PENTECOSTÉS
PENTECOSTÉS . 12.VI.2011
El prodigio de Pentecostés del que nos habla la oración de la liturgia de hoy, fue la fe en la resurrección de Jesús que, por la gracia de Dios y su docilidad al Espíritu, creyeron y confesaron los primeros discípulos con María Magdalena y algunas mujeres al frente. Esta fe y esta gracia fue el principio de su transformación que les convirtió en testigos convencidos, coherentes y contagiosos.
Éste hecho nos marca el rumbo y la meta. Consta de dos partes: la confesión de los testigos, mujeres y hombres, y la gracia del Espíritu Santo. Ésta nos la muestran estas palabras de Jesús: “Exhaló su aliento sobre ellos y les dijo: -Recibid el Espíritu Santo”. Evangelio de hoy.
El poderoso aliento de Dios infundió la vida en las narices de Adán y convirtió aquel barro en una persona. El evangelista nos muestra a Jesús, Creador del hombre nuevo transfundiéndole su Espíritu. El barro de Adán no podía ni crear ni rechazar la vida. Nosotros sí, podemos rechazarla o conformarnos con una vida que tiene la paz de los cementerios.

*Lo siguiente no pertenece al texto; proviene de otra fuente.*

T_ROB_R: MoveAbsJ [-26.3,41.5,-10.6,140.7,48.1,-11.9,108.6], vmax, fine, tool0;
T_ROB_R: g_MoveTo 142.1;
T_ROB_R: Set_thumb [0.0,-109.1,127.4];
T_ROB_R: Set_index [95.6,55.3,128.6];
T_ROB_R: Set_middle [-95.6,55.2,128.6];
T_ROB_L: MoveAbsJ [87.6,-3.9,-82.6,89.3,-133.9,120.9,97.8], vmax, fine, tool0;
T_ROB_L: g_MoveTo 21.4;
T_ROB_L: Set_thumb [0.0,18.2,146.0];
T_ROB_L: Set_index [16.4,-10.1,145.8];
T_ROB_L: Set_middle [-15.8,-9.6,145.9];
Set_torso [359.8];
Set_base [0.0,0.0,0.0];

Ezequiel por orden de Dios pronunció este conjuro sobre un valle todo lleno de huesos: “ De los cuatro vientos ven, espíritu, y sopla sobre estos muertos para que vivan”. Ezequiel 37,9.
Donde la muerte en forma de anemia está corrompiendo la Iglesia y por ende la imagen que ésta da de Jesús y de su mensaje, se necesita el milagro que Ezequiel cumplió por orden de Dios.
José Mª. Díez Alegría escribió este diagnóstico de la situación actual :“El secuestro ha consistido en quitar de en medio a Jesús para poner en su lugar a la Iglesia. Lo quitó de en medio la Iglesia, pero a la operación han ido contribuyendo, a través de la historia, sobre todo los jerarcas y, en general, los “hombres de iglesia”.
Naturalmente el secuestro se ha realizado con guante blanco. Un poco como esos secuestradores (alguno ha habido) que tratan a cuerpo de rey al secuestrado.
El Señor está sobre las nubes, en un retiro celeste. Lo que cuenta en la tierra es la Iglesia. A Jesús lo tienen los “hombres de iglesia”. Y hay que ir a ellos para tener a Jesús. (Que luego, en el fondo, casi no es llegar, porque los hombres de iglesia están siempre al acecho para decirte que ellos dominan tu relación con Jesús, y te lo quitan si tu no haces lo que a ellos les dé la gana).
Yo no digo que la acción de secuestrar haya sido hecha de mala fe. Habrá habido algo de mala fe, quizas larvada, en algunos o en muchos. Y habrá habido en otros, a lo mejor en muchos o en muchísimos, perfecta buena fe. Pero el secuestro está ahí ”. Cfr. José María Díez Alegría, la fuerza de la resurrección. Madrid 2010. Nueva Utopía. p. 59-60.
Ante esta situación necesitamos todos el don de inteligencia para percatarnos de la dura realidad, aceptarla sin componendas y emprender el camino de VOLVER A JESÚS. Para caminar por ese atajo necesitamos el don de fortaleza, porque buscar a Jesús exige liberarse, perder seguridades, lavar mentalidades no evangélicas aunque aparentemente razonables, sufrir silenciosas persecuciones y sobre todo, orar mucho con humildad. Afortunadamente también hoy tenemos buenos libros y buenas personas que nos sirven de referente. Sobre todo tenemos el gozo y la seguridad que vamos conquistando . Por encima de todo nos salvan las palabras de Jesús que también los peregrinos de la fe podemos apropiarnos: “ Yo estoy con vosotros todos los días.”